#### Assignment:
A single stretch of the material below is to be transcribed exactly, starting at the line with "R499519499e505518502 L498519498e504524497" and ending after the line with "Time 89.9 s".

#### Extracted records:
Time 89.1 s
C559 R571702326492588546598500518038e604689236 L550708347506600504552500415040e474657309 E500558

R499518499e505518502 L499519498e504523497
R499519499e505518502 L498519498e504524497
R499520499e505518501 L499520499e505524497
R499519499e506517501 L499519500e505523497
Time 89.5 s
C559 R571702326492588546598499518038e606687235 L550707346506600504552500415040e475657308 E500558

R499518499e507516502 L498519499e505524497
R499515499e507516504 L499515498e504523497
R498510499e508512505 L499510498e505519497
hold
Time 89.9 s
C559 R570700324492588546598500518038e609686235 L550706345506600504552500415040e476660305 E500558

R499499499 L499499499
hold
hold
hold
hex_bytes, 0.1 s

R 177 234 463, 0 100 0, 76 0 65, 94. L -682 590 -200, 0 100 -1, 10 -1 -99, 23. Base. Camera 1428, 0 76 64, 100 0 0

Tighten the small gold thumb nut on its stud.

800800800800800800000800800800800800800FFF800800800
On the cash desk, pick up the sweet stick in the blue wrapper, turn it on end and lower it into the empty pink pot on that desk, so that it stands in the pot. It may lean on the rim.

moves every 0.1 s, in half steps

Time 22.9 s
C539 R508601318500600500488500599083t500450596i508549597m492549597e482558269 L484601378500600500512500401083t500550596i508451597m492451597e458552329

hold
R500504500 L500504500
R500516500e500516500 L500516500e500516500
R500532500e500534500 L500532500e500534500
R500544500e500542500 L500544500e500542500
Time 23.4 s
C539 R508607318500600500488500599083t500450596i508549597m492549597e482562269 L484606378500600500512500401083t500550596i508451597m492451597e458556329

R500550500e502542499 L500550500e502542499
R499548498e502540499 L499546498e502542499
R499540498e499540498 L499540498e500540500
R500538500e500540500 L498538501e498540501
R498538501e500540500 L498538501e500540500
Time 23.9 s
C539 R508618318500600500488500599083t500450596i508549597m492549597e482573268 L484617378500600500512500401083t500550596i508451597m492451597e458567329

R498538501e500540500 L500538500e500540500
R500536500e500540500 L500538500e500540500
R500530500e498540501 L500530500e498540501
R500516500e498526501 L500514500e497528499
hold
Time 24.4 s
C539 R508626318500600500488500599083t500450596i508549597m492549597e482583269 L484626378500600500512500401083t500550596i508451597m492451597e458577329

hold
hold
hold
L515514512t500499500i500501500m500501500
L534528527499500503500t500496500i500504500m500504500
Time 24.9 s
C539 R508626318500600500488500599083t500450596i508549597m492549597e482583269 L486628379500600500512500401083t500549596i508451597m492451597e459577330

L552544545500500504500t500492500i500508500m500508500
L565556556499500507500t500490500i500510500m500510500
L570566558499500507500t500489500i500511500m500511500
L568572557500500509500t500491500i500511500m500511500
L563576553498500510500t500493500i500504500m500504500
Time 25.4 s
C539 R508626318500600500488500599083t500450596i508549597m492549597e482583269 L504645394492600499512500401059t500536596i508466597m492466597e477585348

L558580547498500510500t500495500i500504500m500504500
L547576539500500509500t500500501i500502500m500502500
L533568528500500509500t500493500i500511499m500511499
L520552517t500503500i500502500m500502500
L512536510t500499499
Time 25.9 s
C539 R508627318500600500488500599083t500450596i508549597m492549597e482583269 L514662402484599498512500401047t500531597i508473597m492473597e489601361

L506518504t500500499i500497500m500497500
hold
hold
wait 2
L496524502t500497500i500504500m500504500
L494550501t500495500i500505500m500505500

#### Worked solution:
R499519499e505518502 L498519498e504524497
R499520499e505518501 L499520499e505524497
R499519499e506517501 L499519500e505523497
Time 89.5 s
C559 R571702326492588546598499518038e606687235 L550707346506600504552500415040e475657308 E500558

R499518499e507516502 L498519499e505524497
R499515499e507516504 L499515498e504523497
R498510499e508512505 L499510498e505519497
hold
Time 89.9 s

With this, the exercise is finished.